Source: Producing Records to Kafka

This chapter describes principles about how to produce data from Neo4j out to Kafka in a performant manner.

General Principles

  • Don’t publish everything, be thoughtful about just which bits to publish to spend little time in the plugin code

  • Think twice if you regularly do very large transactions about what other strategies you might have available to you to publish (for example, APOC triggers + custom cypher code + neo4j-streams procedures to "custom publish" to Kafka)

TransactionEventHandlers

transaction event handler

The way we produce records to Kafka is with a transaction event handler. This comes with several important caveats:

  • In Neo4j, a transaction cannot finish committing for the client until all TransactionEventHandlers have finished (or delegated their work to separate threads). This means that because work is necessary to serialize transactions and send them out on the wire, using a producer can slow the commit speed of the underlying transaction

  • Very large transactions may be problematic, because they have to be serialized into a very large amount of data (for example, a single JSON document) and so it is important to configure the plugin in a way with memory management settings to keep this in mind

  • TransactionEventHandlers only fire on the leader. So if you configure Neo4j-Streams for a Causal Cluster, you must do so for all CORE members in the cluster. As the LEADER rotates around the cluster, transactions will always be published, but this requires consistent configuration on all 3 CORE nodes. When transaction replication happens from LEADER → FOLLOWER, the transaction commit will not fire, and there will not be duplicate publishes.

Custom Publish

The source plugin is intended to publish in the Debezium format, which is as close as the Kafka ecosystem has to a data standard for this sort of thing.
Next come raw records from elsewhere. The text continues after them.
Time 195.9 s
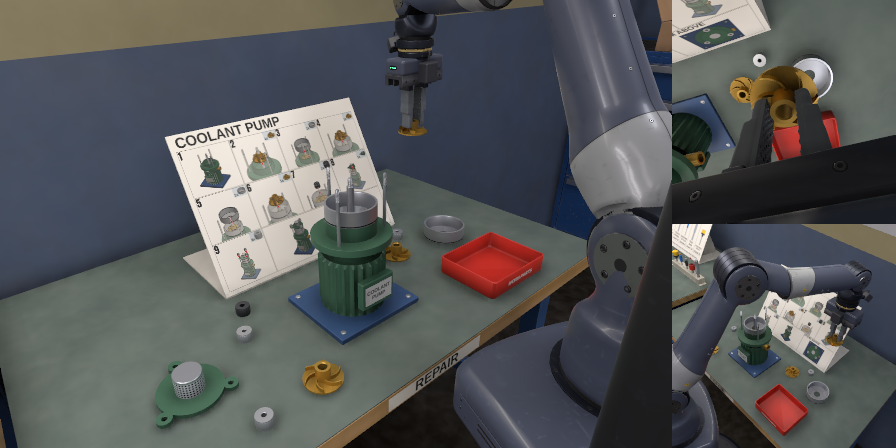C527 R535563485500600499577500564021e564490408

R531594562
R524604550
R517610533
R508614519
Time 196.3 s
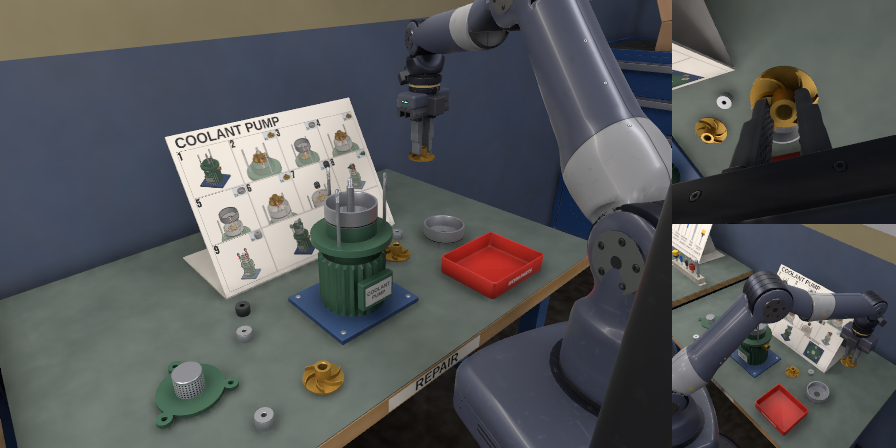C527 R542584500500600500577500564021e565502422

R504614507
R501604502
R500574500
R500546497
But sometimes you will find this constraining, and you may need to publish in a custom format.

As of this writing, the best option is to write a combination of Cypher + APOC Triggers. The APOC trigger can selectively fire when key updates are made to the system, using the same TransactionEventHandler approach as above. And the "triggered code" can be Cypher which you can use to process the resulting data and format any message you like to be sent to Kafka with CALL streams.publish().